Each game must also be prepared to alter the behavior of any manually integrated 3rd party SDKs and services based on the user's opt-in preference. For example, if the user chooses to opt-out to 3rd party targeted advertising, each game may need to stop sending data to specific 3rd party SDKs.

Pre-Requisite

You must integrate the BFG SDK into your game code to use the Consent Manager.

To implement consent policies, you need to add a call to bfgManager.addPolicyListener as early as possible in the game's run loop. When a listener is registered, it will immediately get a callback indicating the current state:

  • willShowPolicies if consent is required
  • onPoliciesCompleted if not consent is not required

Games should be prepared for asynchronous callbacks that can occur at seemingly arbitrary times. A good way to think about the callbacks is the willShowPolicies is a UI red light, and onPoliciesCompleted is a UI green light.

info

Games can continue to launch in the background while waiting for the callback from the BFG SDK. However, it is important that you do not show any engaging game UI until after the BFG SDK finishes showing the policies, including custom UI from deep link payloads, interstitial payloads, push notification payloads, branding, or anything else that contains user-actionable UI.

// Call this method as early as possible.
void ButtonToAddPolicyListener()
{
  bfgManager.addPolicyListener (willShowPolicies, onPoliciesCompleted);
  Debug.LogFormat("PolicyControls - Listener added");
}

// SDK is about to show policies.
void willShowPolicies (string notification)
{
  Debug.LogFormat("PolicyControls willShowPolicies: " + notification);
}

// SDK has finished showing policies.
void onPoliciesCompleted (string notification)
{
  // Game can start displaying vital game content
  Debug.LogFormat("PolicyControls policiesCompleted: " + notification);
  // After policies have been completed, verify if the user accepted or declined the policy.
  Verify_Policy_Status();
}

Checking for Controls​

Controls are used as signals to block or allow features and/or reporting events sent to 3rd parties based on the user's opt-in preference of a policy. The BFG SDK uses a controls list to determine which 3rd parties will receive data.

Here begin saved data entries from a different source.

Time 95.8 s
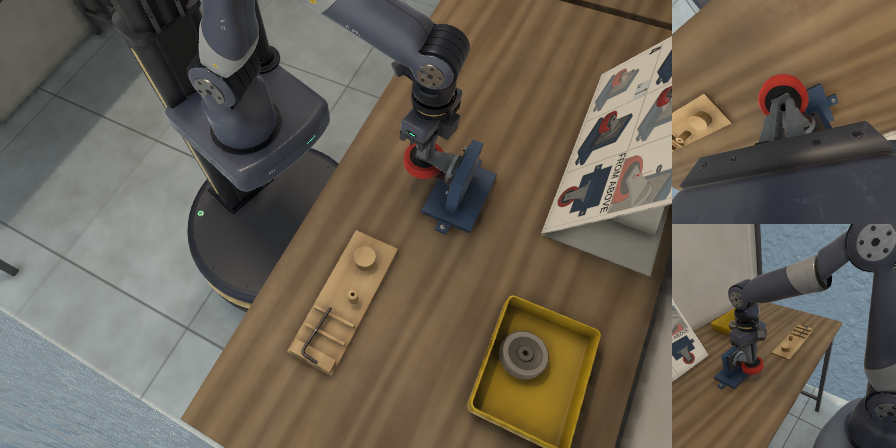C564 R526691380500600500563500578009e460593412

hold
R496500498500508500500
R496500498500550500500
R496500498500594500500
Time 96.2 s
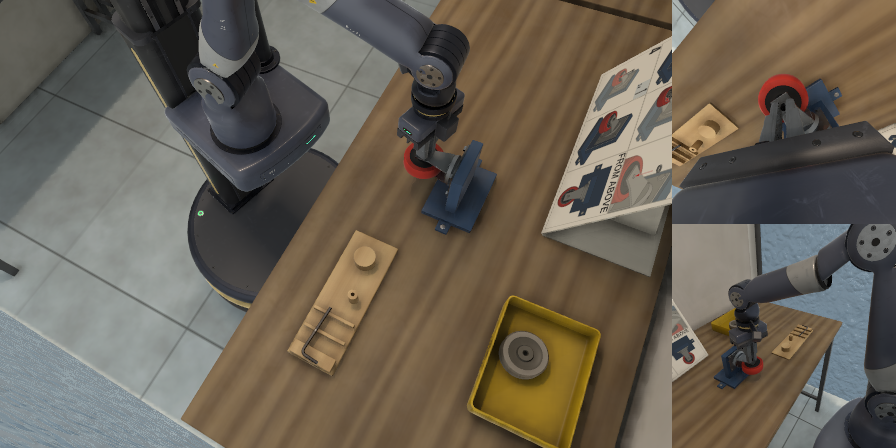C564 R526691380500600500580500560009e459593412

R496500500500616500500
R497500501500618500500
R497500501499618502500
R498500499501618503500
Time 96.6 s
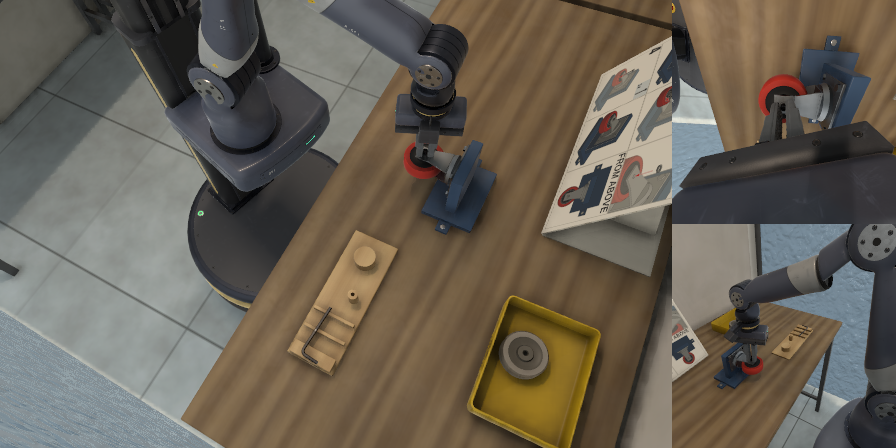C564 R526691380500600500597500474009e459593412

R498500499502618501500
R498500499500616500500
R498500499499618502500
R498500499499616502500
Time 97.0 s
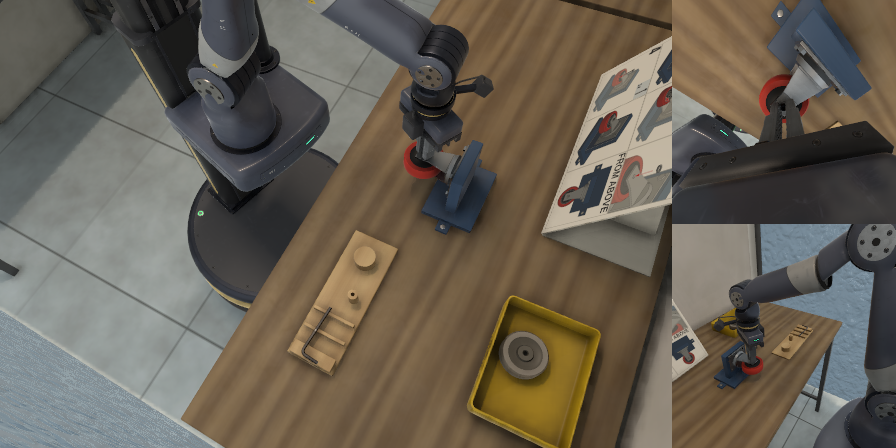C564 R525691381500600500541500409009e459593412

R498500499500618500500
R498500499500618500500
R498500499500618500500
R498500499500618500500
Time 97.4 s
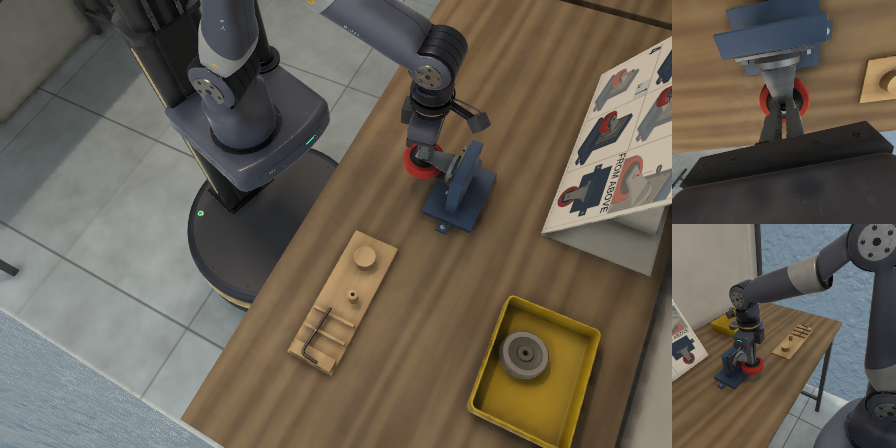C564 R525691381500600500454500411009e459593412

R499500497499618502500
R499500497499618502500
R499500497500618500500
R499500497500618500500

The bfgManager.didAcceptPolicyControl control affects the collection/transmission of data used by 3rd party-directed advertising. This method will return:

  • YES / True if the user has accepted the control.
  • NO / False if declined or there is no record of the user accepting it.

An example call would look similar to this:

if (bfgManager.didAcceptPolicyControl(bfgCommon.THIRDPARTYTARGETEDADVERTISING))
{
 // The game is clear to do stuff that may send data eventually provided to 3rd party targeted advertisers.
}

Any 3rd party features included in the SDK (AppsFlyer, Facebook, Rave, etc) are handled, and any additional ones added by the team outside of the BFG SDK (ironSource, LeanPlum, etc) need to be handled separately.

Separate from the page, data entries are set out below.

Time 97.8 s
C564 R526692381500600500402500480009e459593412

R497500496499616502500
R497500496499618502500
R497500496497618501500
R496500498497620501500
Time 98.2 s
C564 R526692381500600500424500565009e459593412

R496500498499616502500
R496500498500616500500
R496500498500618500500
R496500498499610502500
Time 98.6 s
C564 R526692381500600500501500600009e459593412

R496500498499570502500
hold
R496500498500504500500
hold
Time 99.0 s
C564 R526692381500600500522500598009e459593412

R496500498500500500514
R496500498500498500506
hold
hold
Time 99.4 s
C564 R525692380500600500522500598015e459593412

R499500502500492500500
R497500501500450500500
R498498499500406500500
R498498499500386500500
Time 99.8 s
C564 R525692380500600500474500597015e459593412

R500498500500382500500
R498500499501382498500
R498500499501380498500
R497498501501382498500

If a user does not consent, Facebook events should no longer be used for targeted advertising. In order to do this, you first need to verify if the user has accepted or declined the last policy displayed, and then if it has been declined, disable Facebook's targeted advertising.

void Verify_Policy_Status ()
{
  bool didAccept = bfgManager.didAcceptPolicyControl(bfgCommon.THIRDPARTYTARGETEDADVERTISING);
  if (!didAccept)
  {
    Debug.LogFormat("PolicyControls declined. Disable Facebook targeted advertising.");
    bfgManager.setLimitEventAndDataUsage(true);
  }
}

Using the Sample Policy​

warning

Testing the sample policies is only supported in debug builds of the BFG SDK.

The BFG SDK contains a sample policy that can be used when no policy is set up yet on the Big Fish servers. This allows developers to test their GDPR integration with 3rd party targeted advertising without setting up game-specific policies on the server. To use this feature, add the following setting to the BFG SDK config file, bfg_config.json:

"gdpr": {
  "useSamplePolicies": true
}
info

After testing with a sample policy, uninstall your app from the device you have used for testing. 3rd party reporting may have been disabled during testing.

The following code sample demonstrates a sample policy file, sample_policies.json, which you can use to verify the content of what is being displayed. The sample policy includes two policies that will be shown in succession.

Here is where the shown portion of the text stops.